See libraries used in these notes
library(tidyverse)
library(latex2exp)
Dr. Alexander Fisher
In basketball, an “assist” is attributed to a player that passes the ball to a teammate in a way that directly leads to a basket. The data below was scraped from espn.com September 2024. Each row of the data set is an individual Boston Celtics player during a particular game of the 2023-2024 season. The AST
records the number of assists made by the player in the particular game. MIN
records the number of minutes each player played in a particular game. vs
records the opposing team.
# A tibble: 10 × 4
player AST MIN vs
<chr> <dbl> <dbl> <chr>
1 Payton Pritchard PG 4 23.5 Golden State Warriors
2 Derrick White PG 4 33.5 Dallas Mavericks
3 Jaylen Brown SG 4 34 Brooklyn Nets
4 Luke Kornet C 2 21.3 Chicago Bulls
5 Xavier Tillman F * 2 15 Dallas Mavericks
6 Luke Kornet C 1 19 Dallas Mavericks
7 Kristaps Porzingis C 1 23.7 Brooklyn Nets
8 Kristaps Porzingis C 1 30 Chicago Bulls
9 Oshae Brissett SF 0 4 Dallas Mavericks
10 Luke Kornet C 0 11 Golden State Warriors
Question: how many assists on average do we expect a Celtics player to make per minute played?

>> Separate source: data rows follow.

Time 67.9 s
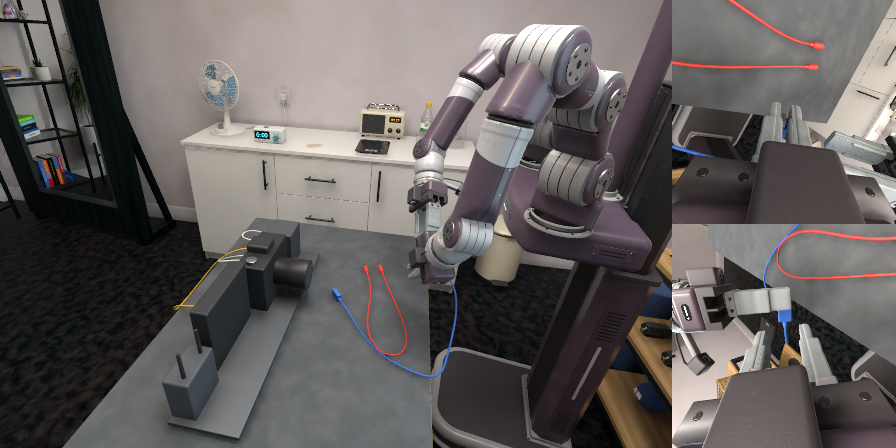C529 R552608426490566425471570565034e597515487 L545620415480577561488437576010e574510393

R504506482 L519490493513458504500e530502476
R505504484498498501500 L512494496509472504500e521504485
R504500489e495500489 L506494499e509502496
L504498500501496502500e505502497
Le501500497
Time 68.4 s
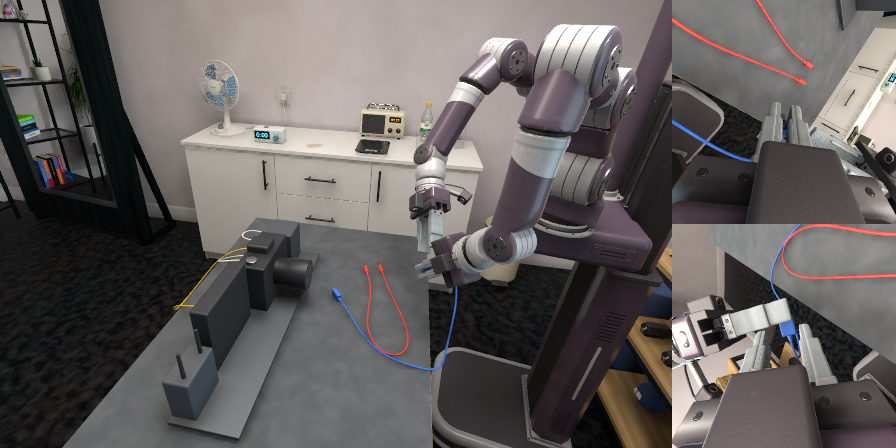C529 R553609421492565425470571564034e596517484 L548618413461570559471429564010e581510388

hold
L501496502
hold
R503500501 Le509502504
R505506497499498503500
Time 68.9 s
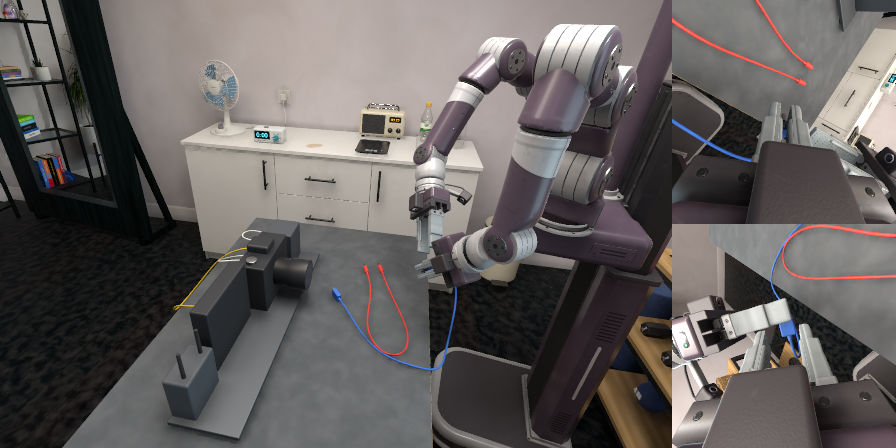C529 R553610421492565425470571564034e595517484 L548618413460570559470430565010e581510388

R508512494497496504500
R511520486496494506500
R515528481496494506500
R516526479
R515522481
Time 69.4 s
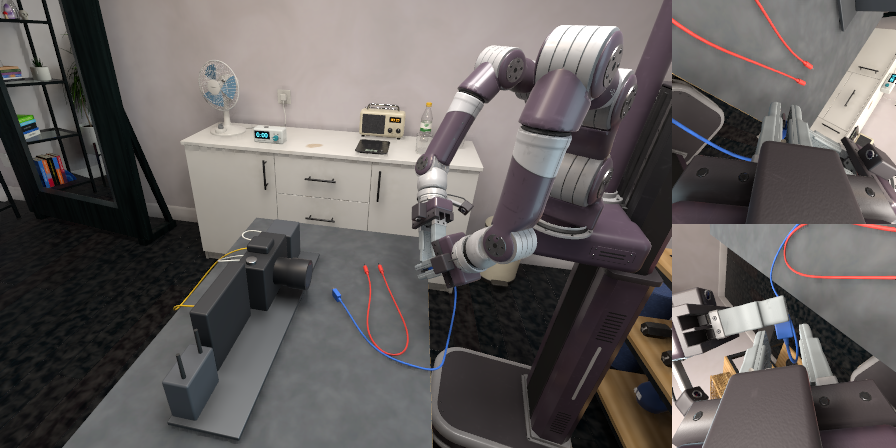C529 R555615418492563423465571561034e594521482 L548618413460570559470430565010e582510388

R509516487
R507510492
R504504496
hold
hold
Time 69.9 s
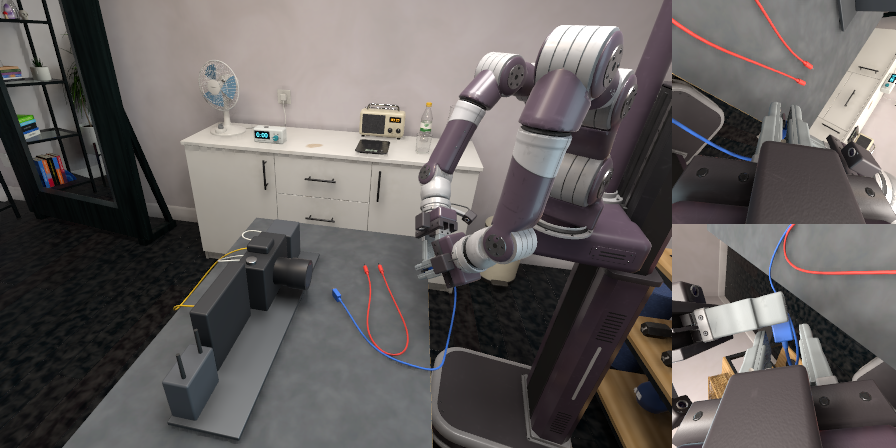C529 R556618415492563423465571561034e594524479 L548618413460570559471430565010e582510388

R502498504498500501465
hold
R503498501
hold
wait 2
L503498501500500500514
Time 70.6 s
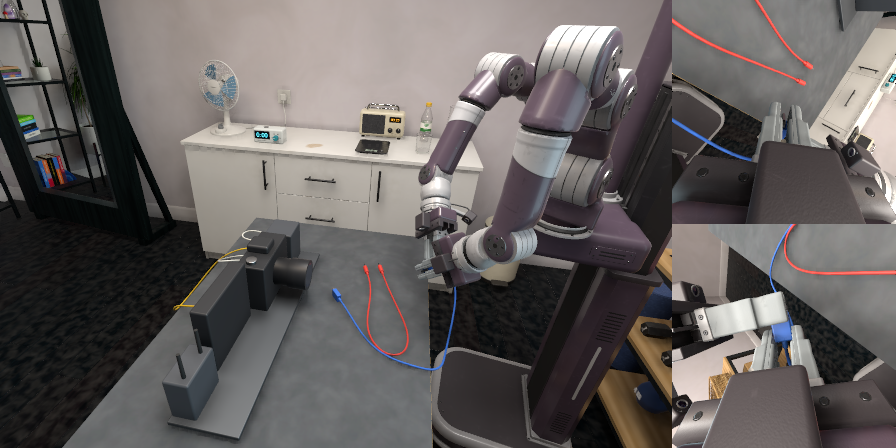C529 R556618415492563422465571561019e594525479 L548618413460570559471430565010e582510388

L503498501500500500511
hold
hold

To write down a data generative model, let’s assume players accumulate assists \(y\) at some per-minute rate, \(\theta\). We will further assume that the expected number of assists by a player in a given game is then \(\theta x\) where \(x\) is the number of minutes played.
Given \(y\) takes integer values \(\{0, 1, 2, \ldots \}\), a Poisson distribution might make sense. If \(Y | \lambda\) is Poisson\((\lambda)\), then
\[ p(y |\lambda) = \frac{(\lambda)^y e^{-\lambda}}{y!} \]
Here, \(\lambda = \theta x\).
Assuming this conditionally independent model for generating \(y\)s, we write the likelihood,
\[ p(y_1,\ldots y_n | \theta) = \prod_{i = 1}^n \frac{(\theta x_i)^{y_i} e^{-\theta x_i}}{y_i!} \]
What assumptions are we making about assists in the data generative model above?
\[ \begin{aligned} \theta &\sim gamma(a, b)\\ p(\theta | a, b) &= \frac{b^{a}}{\Gamma(a)} \theta^{a - 1} e^{-b \theta} \end{aligned} \] ### Compute the posterior
Compute the posterior.
\[ \begin{aligned} \theta | y_1,\ldots y_n &\sim gamma(\alpha, \beta)\\ \alpha &= a + \sum_{i=1}^n y_i\\ \beta &= b + \sum_{i=1}^n x_i \end{aligned} \]
Hint: we have conjugacy. You can see this if you view the likelihood and the prior each as a function of \(\theta\), the kernel of each has the same functional form.
Follow-up:
Given our prior of \(a = 9, b = 3\), \(E[\theta | y_1,\ldots, y_n] =\) 0.1194
Definition: a sufficient statistic is a function of the data \((y_1,\ldots y_n\)) that is sufficient to make inference about unknown parameters (\(\theta\)).
If density \(p(y|\theta)\) can be written \(h(y) c(\phi) e^{\phi t(y)}\) for some transform \(\phi = f(\theta)\) we can say \(p(y|\theta)\) belongs in the exponential family.
\(t(y)\) is referred to as the sufficient statistic.
If \(p(y|\theta)\) belongs in the exponential family, then the conjugate prior is \[ p(\phi | n_0, t_0) = \kappa(n_0, t_0)c(\phi)^{n_0} e^{n_0 t_0 \phi}, \] where \(\kappa(n_0, t_0)\) is a normalizing constant.
the conjugate prior is given over \(\phi\) and we’d have to transform back if we care about \(p(\theta)\).
\(n_0\) is interpreted as the prior sample size and \(t_0\) is the prior guess.
The resulting posterior is
\[ p(\phi | y_1,\ldots y_n) \propto p \left(\phi | n_0 + n, \frac{n_0 t_0 + n \sum t(y_i)/n}{n_0 + n}\right) \] In words, one can show that the kernel of the posterior of \(\phi\) is proportional to the kernel of the prior of \(\phi\) with specific parameters. Thereby, we have conjugacy.